Il contesto internazionale:

gli Stati Uniti e la marcia di Putin
1.1 Il doppio standard di Washington
Nel 1990 George H.W. Bush voltò le spalle a Michail Gorbaciov, non dandogli il sostegno di cui aveva bisogno per dimostrare l’efficacia di una perestrojka che tardava a dispiegare pienamente i suoi effetti. Qualche anno più tardi Bill Clinton lasciò erroneamente campo libero al sottosegretario al Tesoro Lawrence Summers, per la definizione di una terapia d’urto al fine di rispondere alle balbettanti richieste di assistenza della Russia di Eltsin, che muoveva allora (era il 1993) i primi passi verso un’economia di mercato. Una seria valutazione del contesto politico-istituzionale avrebbe evidenziato l’assenza delle condizioni minime per un successo sostenibile di quel progetto, di fatto imposto dagli Stati Uniti.

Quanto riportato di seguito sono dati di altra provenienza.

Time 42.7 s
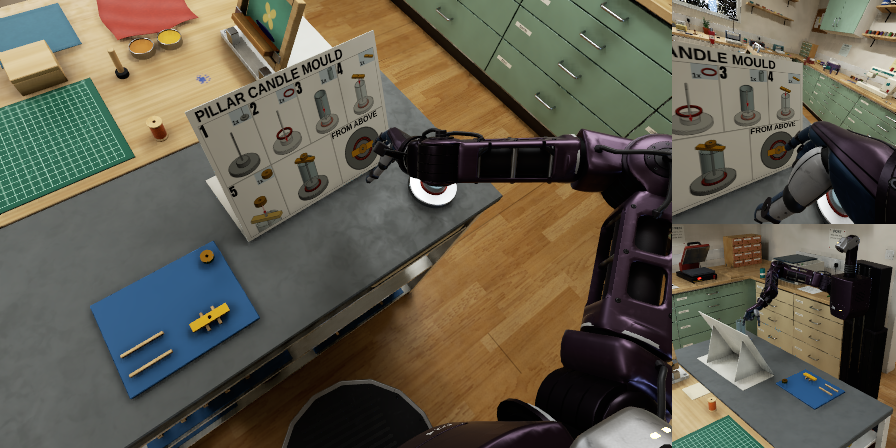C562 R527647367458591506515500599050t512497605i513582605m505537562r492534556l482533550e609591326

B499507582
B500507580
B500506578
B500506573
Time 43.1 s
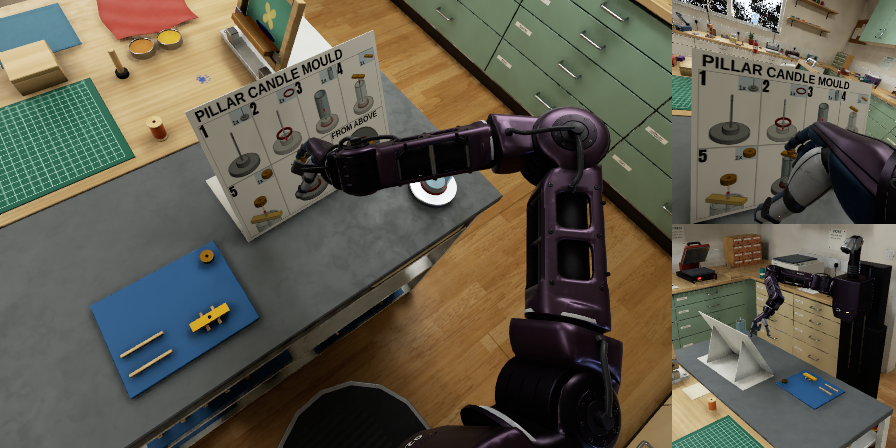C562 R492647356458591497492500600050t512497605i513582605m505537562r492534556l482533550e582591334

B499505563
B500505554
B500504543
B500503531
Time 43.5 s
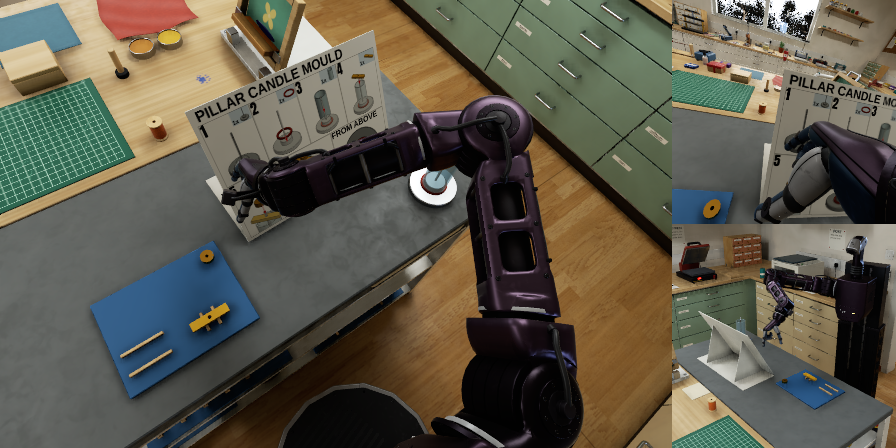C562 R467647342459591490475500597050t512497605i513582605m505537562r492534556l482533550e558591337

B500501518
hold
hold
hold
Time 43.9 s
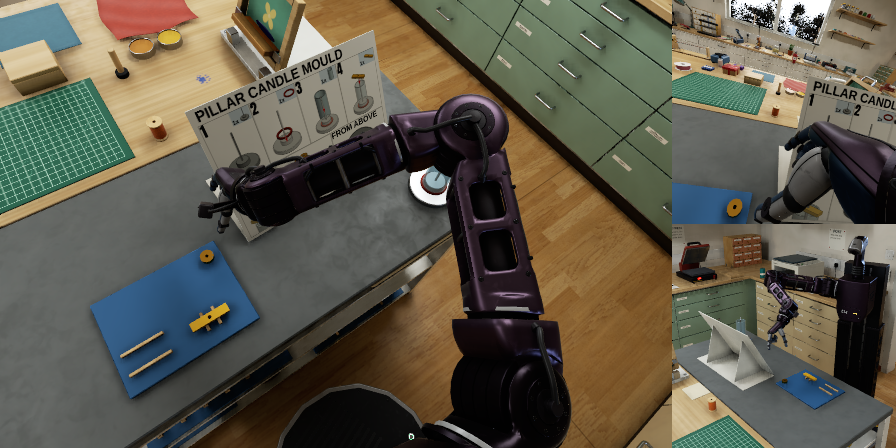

In entrambi i casi sono stati commessi da parte della Casa Bianca errori nell’approccio strategico, che mettono in dubbio l’affidabilità di Washington. Vi era allora, e permane nelle mutate circostanze oggi, un doppio standard dell’amministrazione americana, di fronte a richieste o proposte da parte prima dell’URSS e della Russia poi, nel giudicare sul piano etico-politico i comportamenti e le iniziative della controparte e nel fare processi alle intenzioni o supporre atteggiamenti consenzienti. È dunque normale che i comportamenti di Bush senior e Clinton siano stati attentamente esaminati da Putin, soprattutto quando lui stesso all’inizio del mandato era chiamato a soppesare il sostegno, e l’affidabilità, degli Stati Uniti.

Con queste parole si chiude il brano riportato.